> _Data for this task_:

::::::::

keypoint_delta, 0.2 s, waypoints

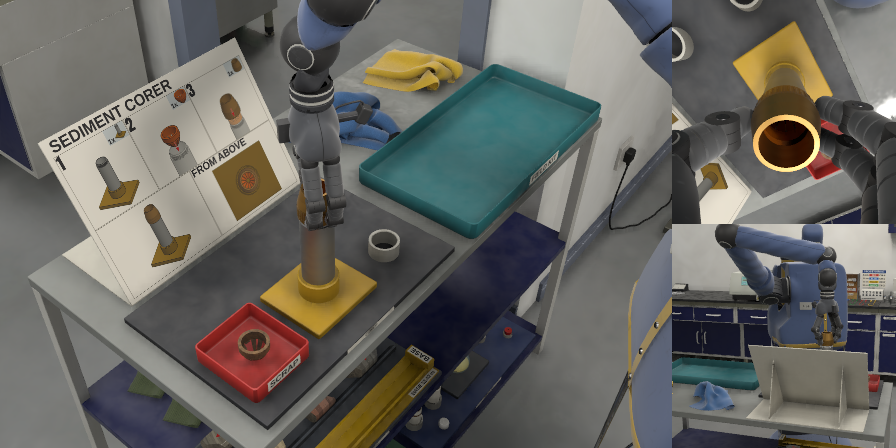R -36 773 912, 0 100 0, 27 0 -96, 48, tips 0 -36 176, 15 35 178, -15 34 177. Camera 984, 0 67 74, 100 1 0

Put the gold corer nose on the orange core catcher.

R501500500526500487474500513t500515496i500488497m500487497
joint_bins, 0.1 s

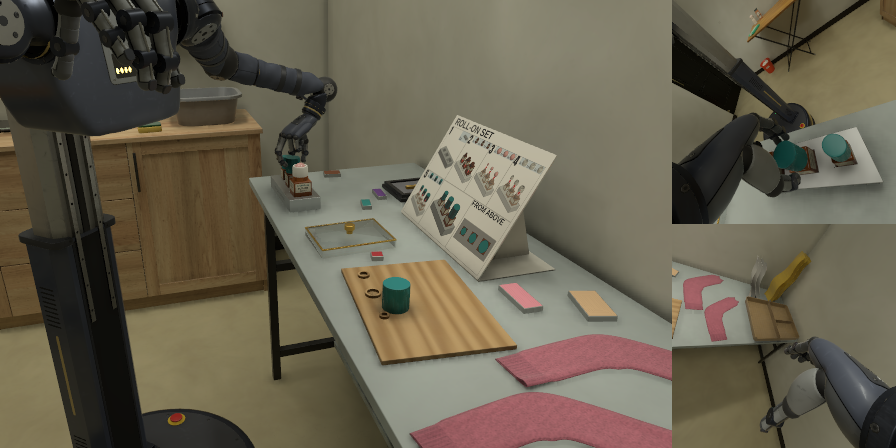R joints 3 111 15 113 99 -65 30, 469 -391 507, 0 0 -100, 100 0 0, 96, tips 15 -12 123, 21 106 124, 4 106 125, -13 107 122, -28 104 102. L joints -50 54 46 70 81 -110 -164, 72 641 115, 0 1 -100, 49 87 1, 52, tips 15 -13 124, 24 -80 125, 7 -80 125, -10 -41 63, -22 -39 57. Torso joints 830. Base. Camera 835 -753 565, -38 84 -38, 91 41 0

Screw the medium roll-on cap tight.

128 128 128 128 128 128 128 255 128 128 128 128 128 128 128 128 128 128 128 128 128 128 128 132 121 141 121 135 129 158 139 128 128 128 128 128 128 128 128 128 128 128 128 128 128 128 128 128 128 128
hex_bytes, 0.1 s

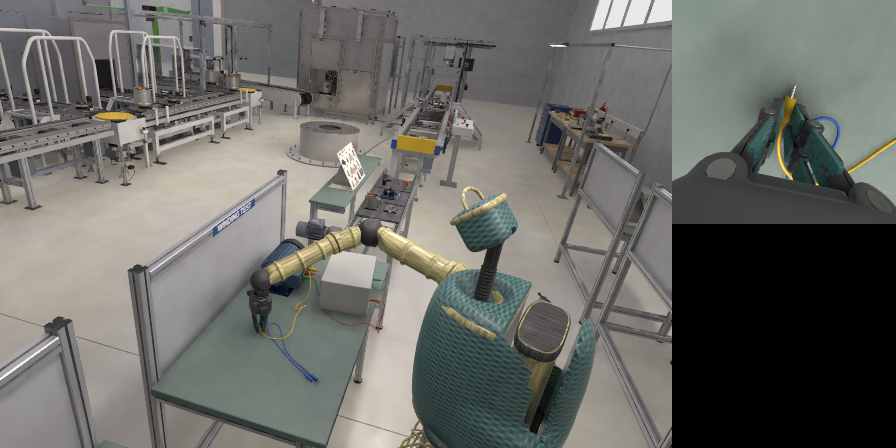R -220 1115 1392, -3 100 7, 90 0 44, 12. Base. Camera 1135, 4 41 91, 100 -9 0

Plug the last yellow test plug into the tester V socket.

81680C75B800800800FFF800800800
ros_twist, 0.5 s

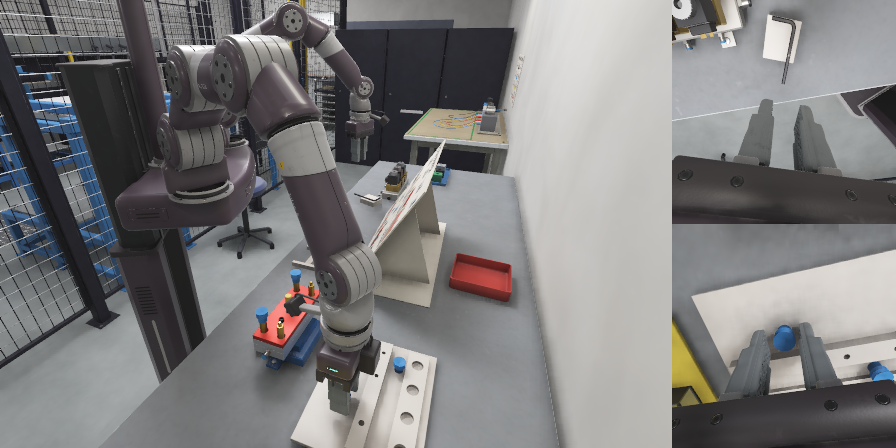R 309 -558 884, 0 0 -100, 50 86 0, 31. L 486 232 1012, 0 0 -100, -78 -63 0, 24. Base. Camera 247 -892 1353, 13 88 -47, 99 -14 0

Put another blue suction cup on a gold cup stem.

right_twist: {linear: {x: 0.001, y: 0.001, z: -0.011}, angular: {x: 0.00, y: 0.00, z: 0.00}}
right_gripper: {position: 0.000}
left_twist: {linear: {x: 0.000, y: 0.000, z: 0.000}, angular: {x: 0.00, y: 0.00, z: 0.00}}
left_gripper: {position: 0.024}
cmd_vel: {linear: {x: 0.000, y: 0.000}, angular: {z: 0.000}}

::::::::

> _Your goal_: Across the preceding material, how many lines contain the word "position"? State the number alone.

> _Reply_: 2